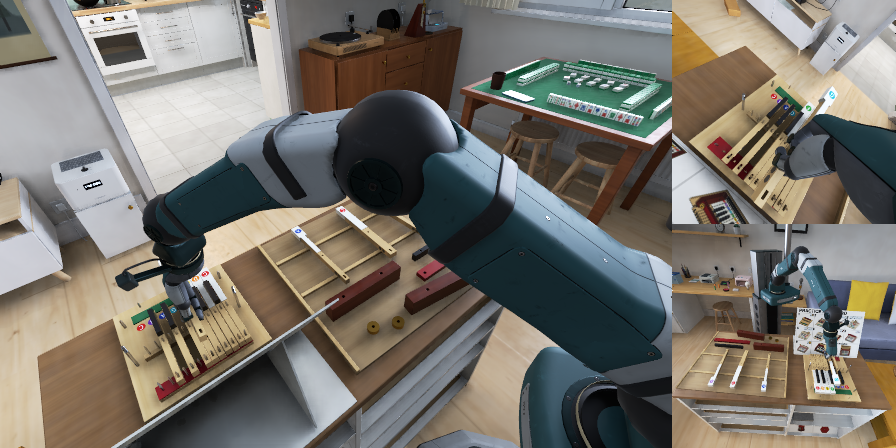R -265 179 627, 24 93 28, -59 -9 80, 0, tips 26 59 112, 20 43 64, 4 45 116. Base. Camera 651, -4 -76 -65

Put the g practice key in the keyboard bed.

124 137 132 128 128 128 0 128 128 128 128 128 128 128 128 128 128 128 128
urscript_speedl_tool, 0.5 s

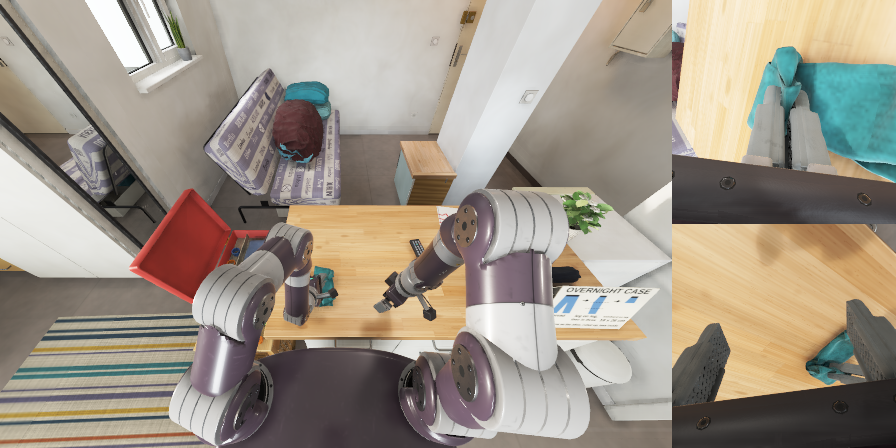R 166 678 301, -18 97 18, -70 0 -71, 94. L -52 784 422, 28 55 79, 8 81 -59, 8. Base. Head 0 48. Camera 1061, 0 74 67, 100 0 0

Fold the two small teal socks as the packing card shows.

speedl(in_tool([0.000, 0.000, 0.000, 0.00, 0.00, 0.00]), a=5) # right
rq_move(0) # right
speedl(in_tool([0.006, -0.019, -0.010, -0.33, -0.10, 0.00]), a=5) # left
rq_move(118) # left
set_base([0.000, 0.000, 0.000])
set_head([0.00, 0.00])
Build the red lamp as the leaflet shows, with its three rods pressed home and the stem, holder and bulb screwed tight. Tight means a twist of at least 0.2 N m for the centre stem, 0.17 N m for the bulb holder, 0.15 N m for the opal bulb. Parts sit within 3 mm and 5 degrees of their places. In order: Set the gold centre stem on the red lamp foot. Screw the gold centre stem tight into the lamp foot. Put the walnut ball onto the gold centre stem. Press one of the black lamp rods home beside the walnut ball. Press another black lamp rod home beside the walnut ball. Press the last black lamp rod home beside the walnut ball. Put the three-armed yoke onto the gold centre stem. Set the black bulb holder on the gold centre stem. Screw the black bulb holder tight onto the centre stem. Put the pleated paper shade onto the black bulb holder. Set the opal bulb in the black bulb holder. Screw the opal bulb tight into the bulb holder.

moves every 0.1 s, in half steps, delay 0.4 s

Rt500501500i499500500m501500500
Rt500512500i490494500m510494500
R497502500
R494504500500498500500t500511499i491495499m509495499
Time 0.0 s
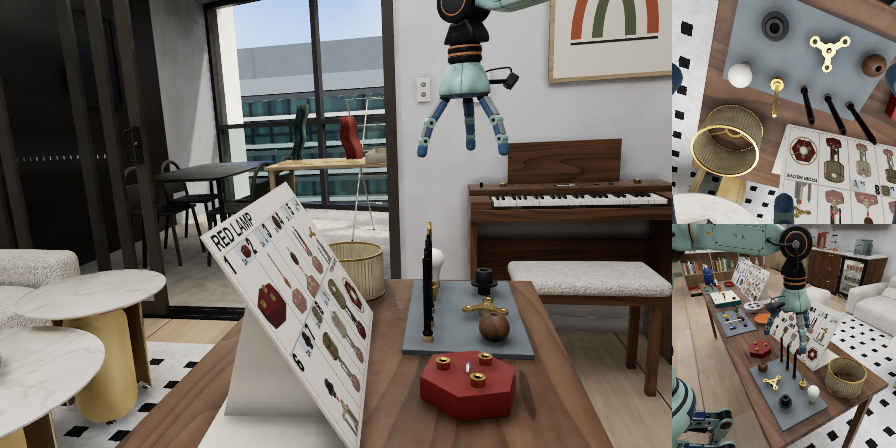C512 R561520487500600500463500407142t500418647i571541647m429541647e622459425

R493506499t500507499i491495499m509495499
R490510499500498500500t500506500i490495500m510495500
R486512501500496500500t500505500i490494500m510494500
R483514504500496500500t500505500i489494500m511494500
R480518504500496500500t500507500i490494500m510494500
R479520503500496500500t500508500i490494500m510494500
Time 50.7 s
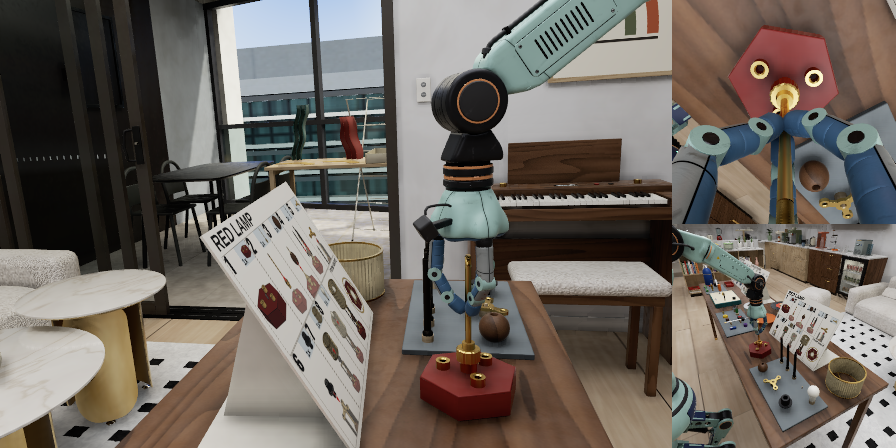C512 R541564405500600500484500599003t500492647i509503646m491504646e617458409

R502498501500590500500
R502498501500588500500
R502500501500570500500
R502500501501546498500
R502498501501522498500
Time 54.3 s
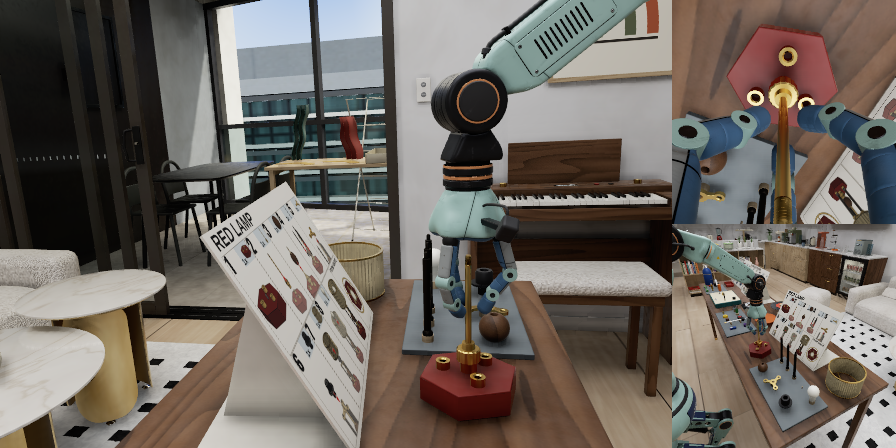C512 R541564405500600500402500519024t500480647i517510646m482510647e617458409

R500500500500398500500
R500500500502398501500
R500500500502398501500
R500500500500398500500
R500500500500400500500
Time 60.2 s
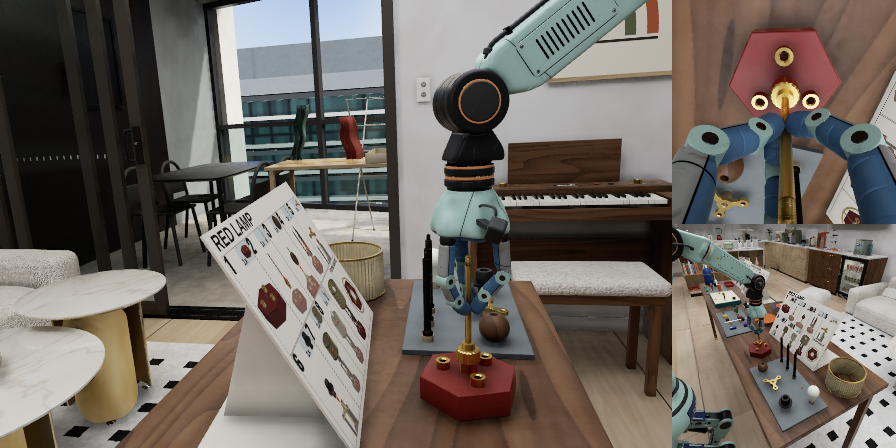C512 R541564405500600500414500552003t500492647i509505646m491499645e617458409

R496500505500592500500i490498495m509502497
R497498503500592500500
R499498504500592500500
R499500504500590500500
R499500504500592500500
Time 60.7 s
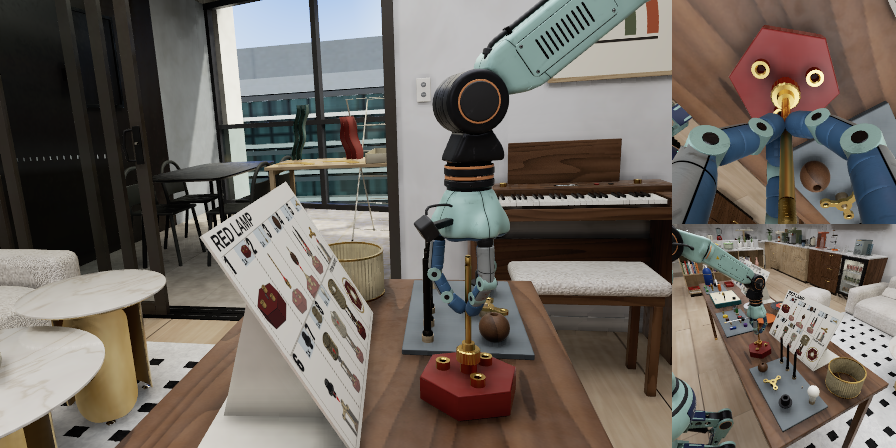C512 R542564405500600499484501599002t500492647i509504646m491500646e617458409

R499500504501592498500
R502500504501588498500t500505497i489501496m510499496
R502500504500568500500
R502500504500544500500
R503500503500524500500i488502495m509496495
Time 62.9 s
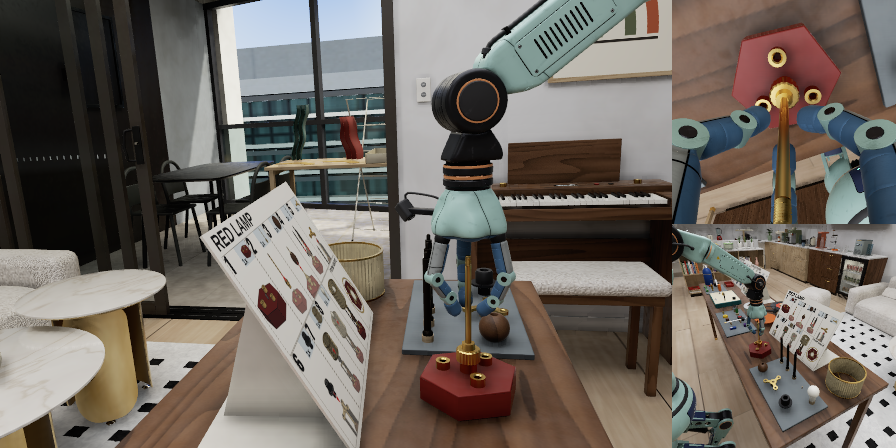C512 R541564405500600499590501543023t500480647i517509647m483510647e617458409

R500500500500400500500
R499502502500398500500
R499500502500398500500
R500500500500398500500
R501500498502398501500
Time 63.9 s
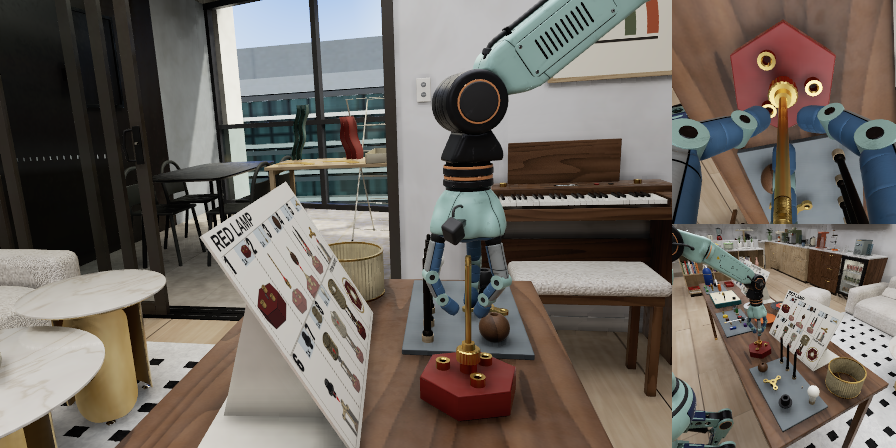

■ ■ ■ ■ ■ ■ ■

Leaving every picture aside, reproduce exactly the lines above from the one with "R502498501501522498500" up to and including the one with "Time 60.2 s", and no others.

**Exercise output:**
R502498501501522498500
Time 54.3 s
C512 R541564405500600500402500519024t500480647i517510646m482510647e617458409

R500500500500398500500
R500500500502398501500
R500500500502398501500
R500500500500398500500
R500500500500400500500
Time 60.2 s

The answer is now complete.